Alcune proteine sembrano predire con sufficiente precisione il rischio di insorgenza del morbo di Alzheimer e demenza senile.
Sono i risultati di uno studio di recente pubblicato sulla rivista Archives of Neurology, che non fanno che confermare recenti raccomandazioni sul fatto di utilizzare questi biomarcatori come parte integrante della diagnosi clinica nelle persone che si sospetta possano essere colpite dall’Alzheimer.
Un editoriale di accompagnamento alla ricerca si sofferma sul fatto che è molto importante valutare nel liquido cerebrospinale la presenza di questo trio di proteine, A1-42, T-tau e P-tau, soprattutto in quei casi in cui avere una diagnosi valida e definitiva risulta particolarmente importante per il paziente che deve intraprendere cambiamenti significativi nel proprio stile di vita, di lavoro e di attività quotidiane.
E’ già da qualche anno che gli scienziati stanno lavorando per individuare quegli indizi fisiologici che possano predire l’insorgere del morbo di Alzheimer.

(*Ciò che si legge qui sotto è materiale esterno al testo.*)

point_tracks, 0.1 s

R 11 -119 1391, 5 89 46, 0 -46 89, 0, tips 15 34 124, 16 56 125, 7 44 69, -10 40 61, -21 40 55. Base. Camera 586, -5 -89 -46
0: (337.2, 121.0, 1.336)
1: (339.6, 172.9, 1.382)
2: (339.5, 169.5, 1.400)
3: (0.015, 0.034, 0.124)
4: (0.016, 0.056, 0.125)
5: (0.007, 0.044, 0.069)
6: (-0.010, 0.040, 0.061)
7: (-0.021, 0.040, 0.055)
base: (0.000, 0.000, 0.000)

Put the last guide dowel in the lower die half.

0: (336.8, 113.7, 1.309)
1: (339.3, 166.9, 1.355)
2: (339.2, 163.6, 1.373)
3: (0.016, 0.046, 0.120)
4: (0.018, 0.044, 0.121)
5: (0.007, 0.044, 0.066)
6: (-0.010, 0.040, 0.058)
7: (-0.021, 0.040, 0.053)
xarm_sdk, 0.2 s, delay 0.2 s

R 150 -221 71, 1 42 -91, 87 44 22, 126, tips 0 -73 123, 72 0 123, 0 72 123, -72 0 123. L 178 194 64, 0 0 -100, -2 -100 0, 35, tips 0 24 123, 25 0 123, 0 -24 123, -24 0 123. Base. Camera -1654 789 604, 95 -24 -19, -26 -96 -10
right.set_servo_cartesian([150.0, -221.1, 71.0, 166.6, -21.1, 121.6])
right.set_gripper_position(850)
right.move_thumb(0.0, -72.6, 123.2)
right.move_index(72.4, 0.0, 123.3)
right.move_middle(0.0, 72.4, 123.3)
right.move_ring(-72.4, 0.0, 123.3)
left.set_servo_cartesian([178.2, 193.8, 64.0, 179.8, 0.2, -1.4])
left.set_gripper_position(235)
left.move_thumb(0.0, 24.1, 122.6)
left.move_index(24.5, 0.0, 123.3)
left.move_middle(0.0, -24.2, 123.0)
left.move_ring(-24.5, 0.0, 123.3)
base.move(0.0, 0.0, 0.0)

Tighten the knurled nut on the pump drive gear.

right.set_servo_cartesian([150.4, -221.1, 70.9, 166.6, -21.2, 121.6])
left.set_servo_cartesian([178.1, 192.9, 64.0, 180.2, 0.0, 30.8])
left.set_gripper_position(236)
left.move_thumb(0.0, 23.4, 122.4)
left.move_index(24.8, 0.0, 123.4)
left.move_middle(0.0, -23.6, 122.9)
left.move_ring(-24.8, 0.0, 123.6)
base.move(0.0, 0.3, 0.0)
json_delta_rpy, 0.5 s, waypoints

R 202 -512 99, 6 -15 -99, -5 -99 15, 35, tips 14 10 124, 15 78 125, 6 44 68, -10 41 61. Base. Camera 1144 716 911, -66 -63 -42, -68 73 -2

Medicine per curarlo ancora non ci sono, e quindi predire l’insorgere del male è uno dei fattori più importanti per ritardarne o contrastarne l’insorgenza.
I ricercatori hanno misurato i livelli di queste tre proteine – proteina tau totale, tau fosforilata e proteina amiloide nel liquido cerebro-spinale in 102 persone affette da morbo di Alzheimer, in 200 persone con un lieve decadimento cognitivo ed in 114 individui sani.

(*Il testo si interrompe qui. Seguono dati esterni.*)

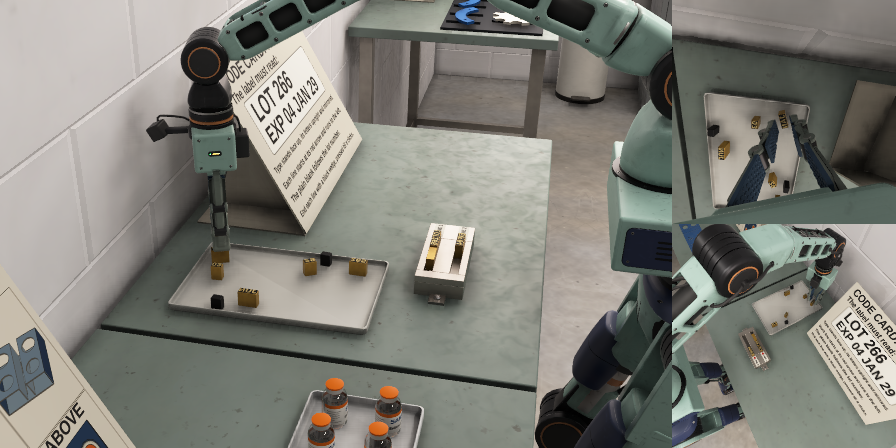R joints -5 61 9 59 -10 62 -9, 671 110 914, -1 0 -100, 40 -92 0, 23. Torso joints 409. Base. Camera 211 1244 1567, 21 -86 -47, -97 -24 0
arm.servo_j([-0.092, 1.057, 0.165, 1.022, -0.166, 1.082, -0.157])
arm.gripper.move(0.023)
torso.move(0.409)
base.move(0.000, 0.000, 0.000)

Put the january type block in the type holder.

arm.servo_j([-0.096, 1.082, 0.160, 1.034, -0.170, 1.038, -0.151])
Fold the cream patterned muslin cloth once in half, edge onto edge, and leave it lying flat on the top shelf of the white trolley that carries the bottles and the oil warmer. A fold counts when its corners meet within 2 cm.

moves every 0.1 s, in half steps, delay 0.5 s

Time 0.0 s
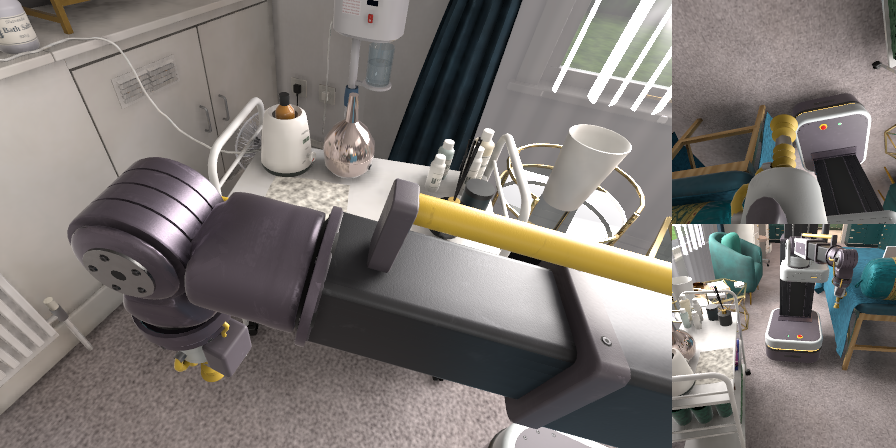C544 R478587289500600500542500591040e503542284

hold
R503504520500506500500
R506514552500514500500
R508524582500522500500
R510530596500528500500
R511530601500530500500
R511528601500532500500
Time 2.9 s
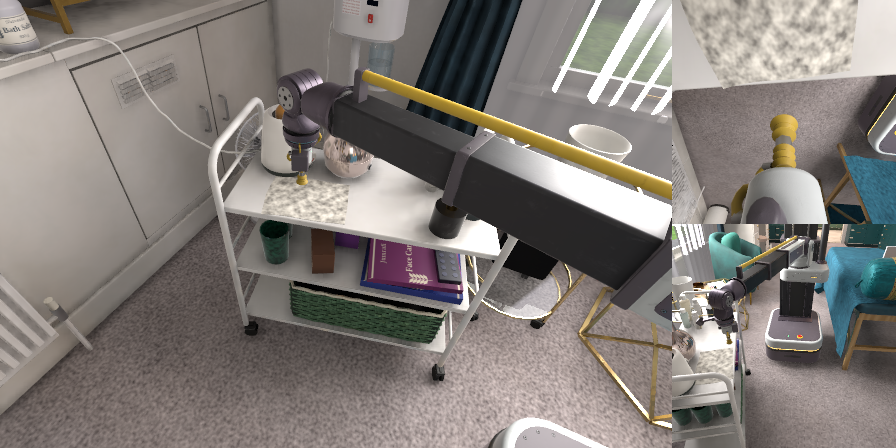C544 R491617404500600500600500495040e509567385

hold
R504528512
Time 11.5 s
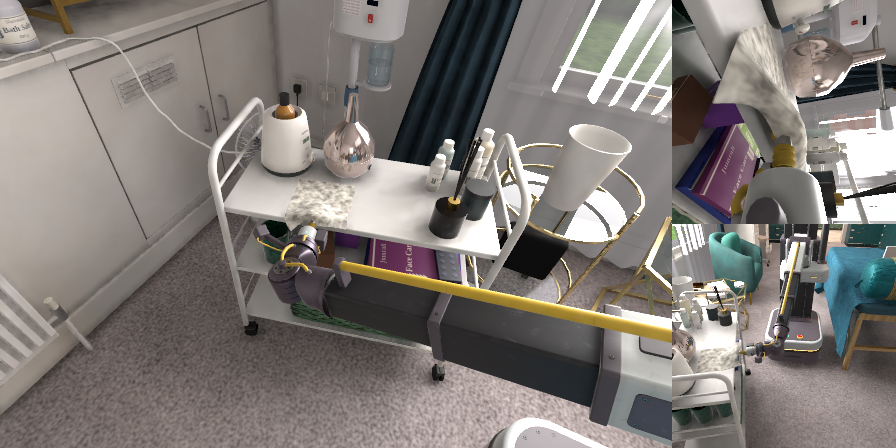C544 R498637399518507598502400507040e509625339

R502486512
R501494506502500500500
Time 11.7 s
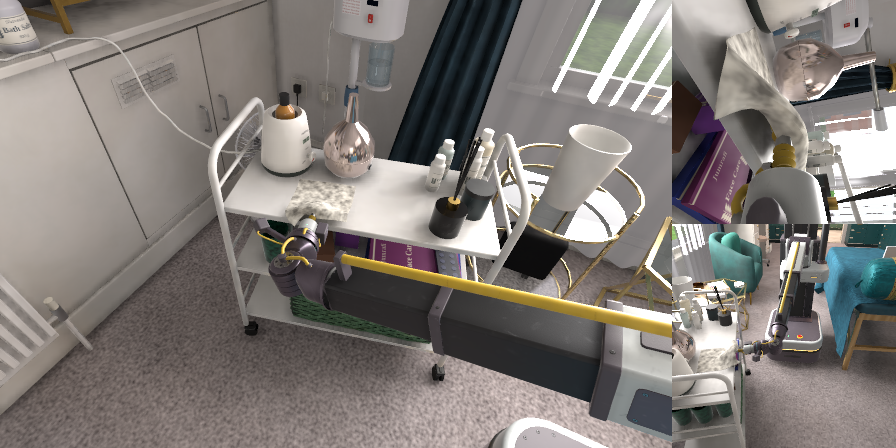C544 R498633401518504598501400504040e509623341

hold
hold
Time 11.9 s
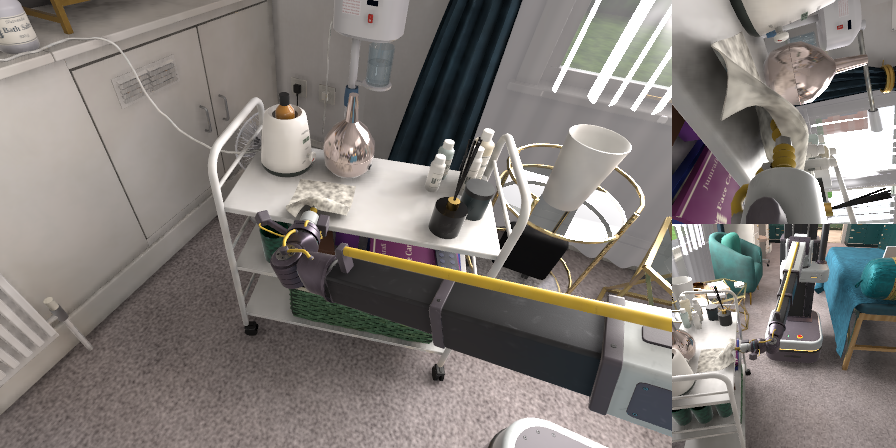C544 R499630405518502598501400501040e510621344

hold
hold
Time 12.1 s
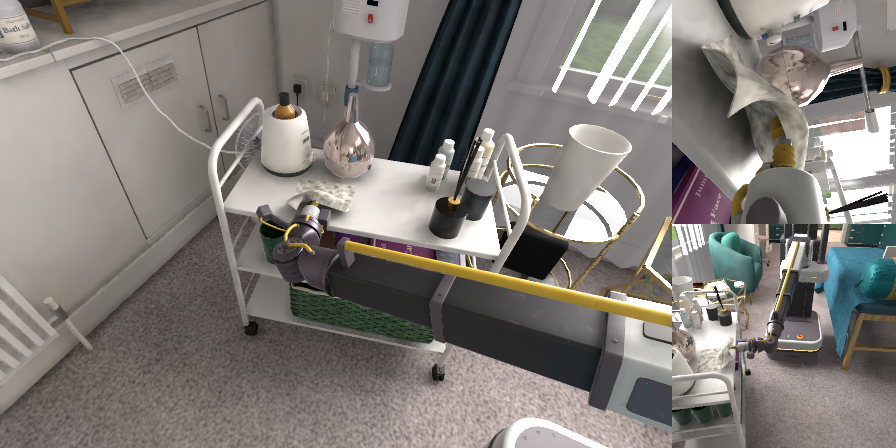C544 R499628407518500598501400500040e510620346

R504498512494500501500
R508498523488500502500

Quella che si può considerare come la “firma” della malattia di Alzheimer era presente nel 90 per cento dei pazienti con il morbo conclamato, nel 72 per cento di quelli con decadimento cognitivo lieve e nel 36 per cento di coloro che non presentavano menomazioni cognitive.

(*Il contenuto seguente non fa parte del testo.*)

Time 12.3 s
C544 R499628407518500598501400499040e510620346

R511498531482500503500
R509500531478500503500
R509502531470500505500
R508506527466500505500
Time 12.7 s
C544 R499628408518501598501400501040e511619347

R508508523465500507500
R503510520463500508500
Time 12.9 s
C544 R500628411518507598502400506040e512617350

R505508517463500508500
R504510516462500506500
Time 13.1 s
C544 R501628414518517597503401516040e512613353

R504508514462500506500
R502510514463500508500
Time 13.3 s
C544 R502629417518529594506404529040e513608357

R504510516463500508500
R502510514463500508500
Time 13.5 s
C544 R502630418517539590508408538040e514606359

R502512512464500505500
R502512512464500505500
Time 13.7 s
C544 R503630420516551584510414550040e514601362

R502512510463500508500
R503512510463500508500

Il fatto che la “firma” è stata trovata anche nei soggetti senza segni evidenti di deterioramento cognitivo, secondo gli autori sottolinea la probabilità che la malattia di Alzheimer inizia molto prima di quando si fanno evidenti le manifestazioni sintomatiche.
Un altro gruppo di ricerca sempre sulla stessa rivista scientifica ha invece di recente verificato che la presenza di livelli elevati di proteina beta-amiloide sono un marcatore sicuro della progressione verso l’Alzheimer.
questa volta insieme a riferire la sua conclusione di stampa sul numero di dicembre dell ‘Archives of Neurology ha verificato che i livelli ematici della proteina beta-amiloide prevedere la progressione verso la malattia di Alzheimer – un altro passo verso l’identificazione di biomarcatori valido per la malattia.
Questi risultati sembrano confermare la cosiddetta teoria della “cascata amiloide” che ritiene che l’accumulo di questa proteina nel cervello sia una delle cause scatenanti del male.
La ricerca riprende studi già fatti in precedenza su questi tre indicatori di rischio, confermando che in ultima analisi i biomarcatori genetici possono avere un ruolo importante nella rosa delle condizioni che preannunciano l’Alzheimer.
E’ necessario tuttavia considerare, avvisano gli esperti, che la beta amiloide non è ancora del tutto valido come marcatore perchè non tutti coloro che presentano elevati livelli della proteina nel sangue presenteranno i segni del morbo di Alzheimer o della demenza senile.
Altri fattori devono essere presi infatti in considerazione prima di diagnosticare effettivamente l’insorgere del male.
Attualmente l’indicatore può invece avere un’immediata utilità se impiegato per valutare l’efficacia di determinati farmaci.